Provost Williams expressed her excitement to continue to delve into data, both in the forms of numbers and in conversation with others. She wants to help the Fielding community explore its potential while also keeping some of our most human characteristics in mind.

“I have been a very busy student and professional,” she said. “I come from a working-class background, so I have this perspective that you must work hard. What I also know from an academic and intellectual perspective is that you do need time to rest, think, imagine, and be creative without a goal in mind to get to the next thing we are hoping for in our future. So, I want to use this platform and position to create some of that space for our students, faculty, and staff to ensure we have the structures that afford us the space to think more expansively about our work and to engage in ways that make more room for us to stretch out a bit more into our humanity.”

Although she has reached high levels of success, both personally and collaboratively with others, she considers herself just as much of a learner as she is a leader.

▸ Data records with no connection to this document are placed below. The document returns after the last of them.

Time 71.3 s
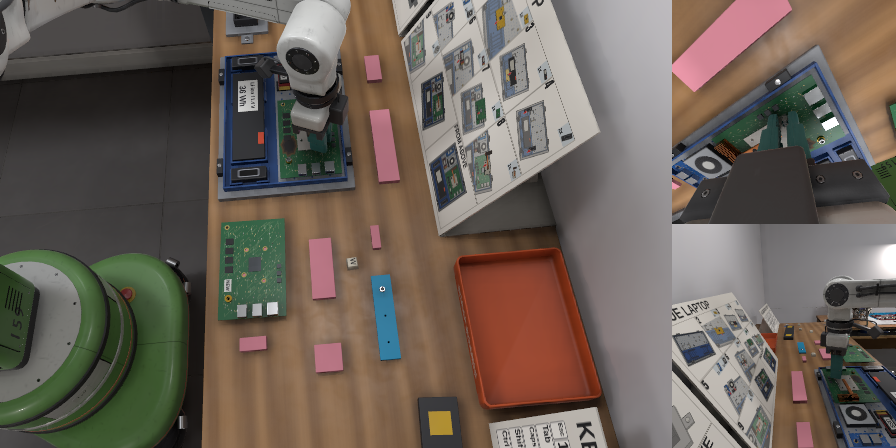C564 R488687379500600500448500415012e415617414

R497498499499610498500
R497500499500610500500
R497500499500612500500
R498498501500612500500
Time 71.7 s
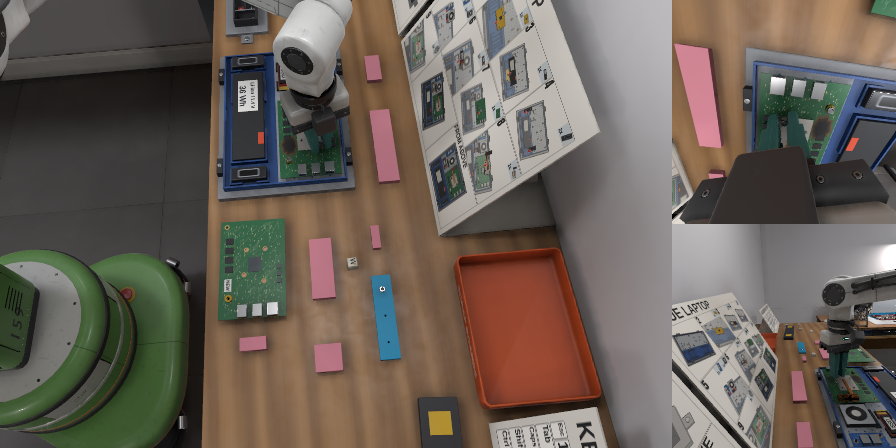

“I have been learning more and more just how precious it is to listen,” Provost Williams said. “I know it’s simple, but I’ve been trying to listen deeply. Part of it is listening to myself before I can listen to others. So, there’s a lot of work I do around somatics and embodiment to ensure I connect with my own personhood and physicality so I can truly be present when I’m with others. I am in awe of how much more I can hear from and connect with others when I am fully present. It’s meant the world for leadership practice and just overall personal life practice.”

Away from her professional life, Provost Williams is an avid bibliophile, with self-professed stacks of books especially fiction throughout her home. She is also known as “Auntie Wendi” to her nieces, nephew, and godsons, a role that she holds in the highest esteem.